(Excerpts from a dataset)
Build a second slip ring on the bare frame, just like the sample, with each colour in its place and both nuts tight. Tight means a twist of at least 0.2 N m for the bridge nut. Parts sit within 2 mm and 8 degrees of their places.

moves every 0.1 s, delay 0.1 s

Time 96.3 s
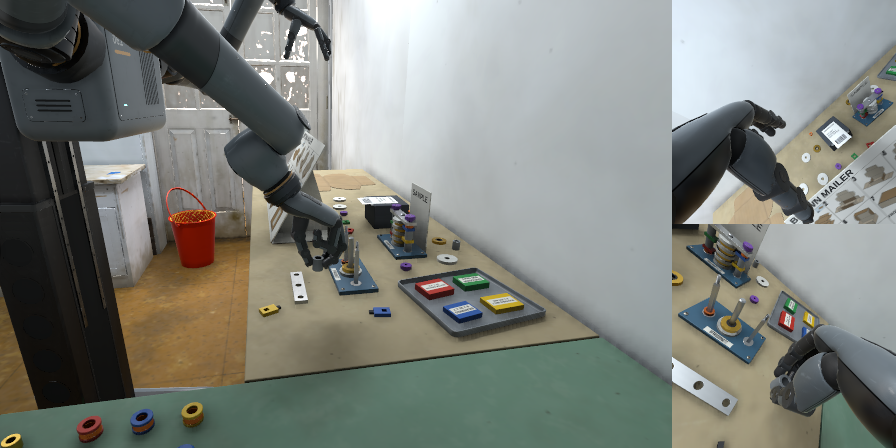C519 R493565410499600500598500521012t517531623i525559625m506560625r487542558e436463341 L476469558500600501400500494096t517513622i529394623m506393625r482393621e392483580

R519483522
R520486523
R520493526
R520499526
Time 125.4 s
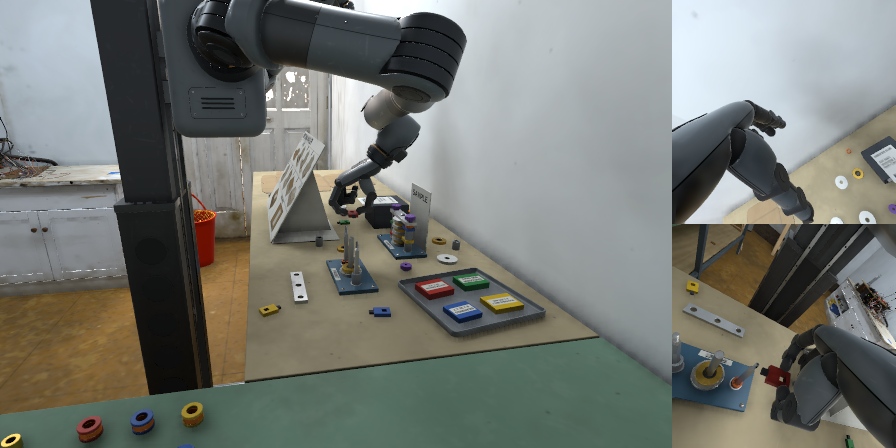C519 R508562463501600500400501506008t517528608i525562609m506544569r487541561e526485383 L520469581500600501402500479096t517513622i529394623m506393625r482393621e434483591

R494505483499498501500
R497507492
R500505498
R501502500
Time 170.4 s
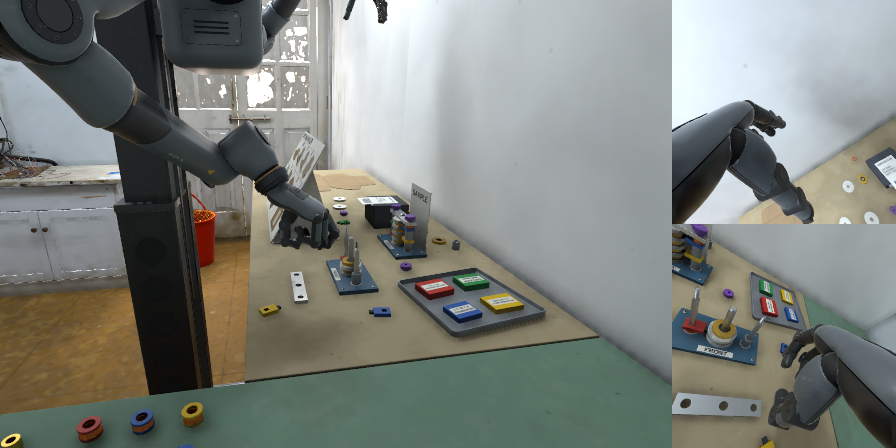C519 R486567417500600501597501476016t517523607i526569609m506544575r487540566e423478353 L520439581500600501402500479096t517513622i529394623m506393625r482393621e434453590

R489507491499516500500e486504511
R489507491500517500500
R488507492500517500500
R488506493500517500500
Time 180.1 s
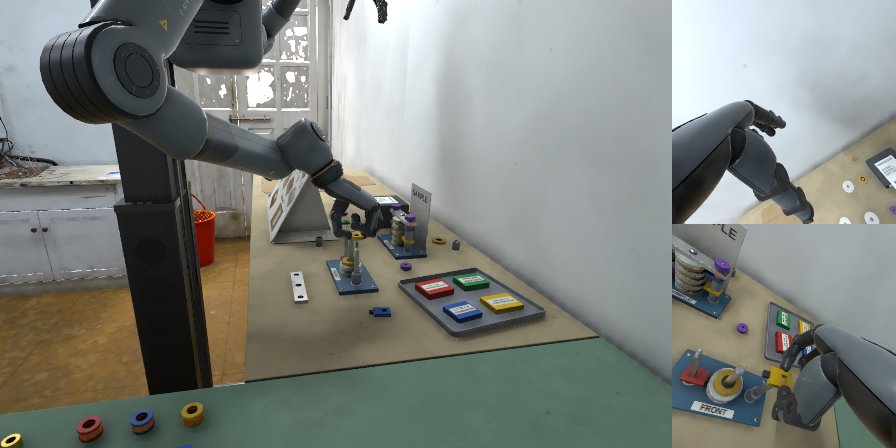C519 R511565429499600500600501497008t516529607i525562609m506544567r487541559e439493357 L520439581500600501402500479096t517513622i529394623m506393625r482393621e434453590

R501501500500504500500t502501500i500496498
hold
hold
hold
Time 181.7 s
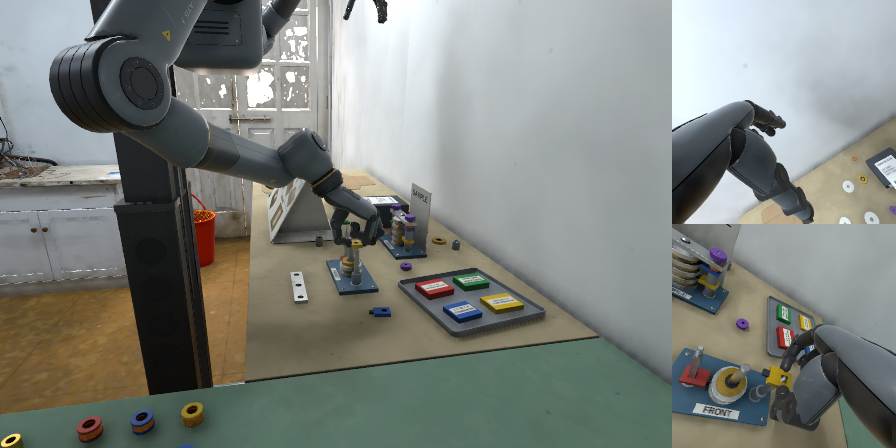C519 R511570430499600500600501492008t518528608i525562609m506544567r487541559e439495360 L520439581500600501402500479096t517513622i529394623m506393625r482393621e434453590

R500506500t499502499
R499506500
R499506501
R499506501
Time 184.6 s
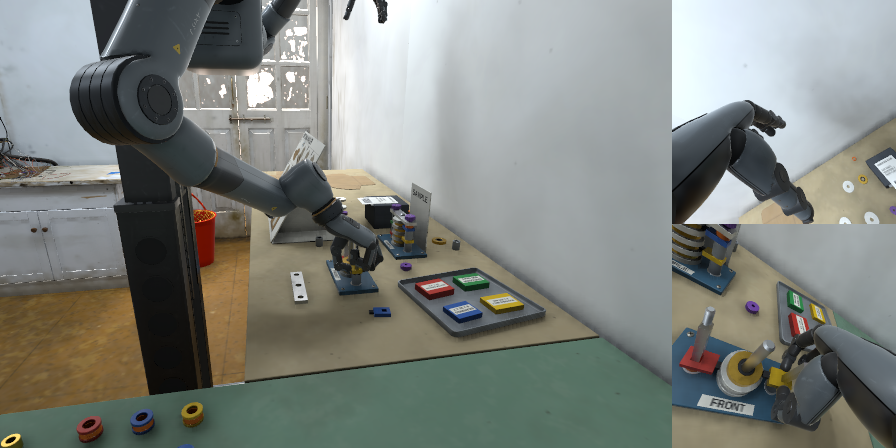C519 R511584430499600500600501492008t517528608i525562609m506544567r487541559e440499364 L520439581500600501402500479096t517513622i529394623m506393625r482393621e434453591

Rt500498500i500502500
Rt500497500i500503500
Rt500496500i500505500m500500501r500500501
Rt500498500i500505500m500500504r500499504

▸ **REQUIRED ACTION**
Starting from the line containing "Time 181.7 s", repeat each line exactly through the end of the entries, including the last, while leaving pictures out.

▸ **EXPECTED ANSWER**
Time 181.7 s
C519 R511570430499600500600501492008t518528608i525562609m506544567r487541559e439495360 L520439581500600501402500479096t517513622i529394623m506393625r482393621e434453590

R500506500t499502499
R499506500
R499506501
R499506501
Time 184.6 s
C519 R511584430499600500600501492008t517528608i525562609m506544567r487541559e440499364 L520439581500600501402500479096t517513622i529394623m506393625r482393621e434453591

Rt500498500i500502500
Rt500497500i500503500
Rt500496500i500505500m500500501r500500501
Rt500498500i500505500m500500504r500499504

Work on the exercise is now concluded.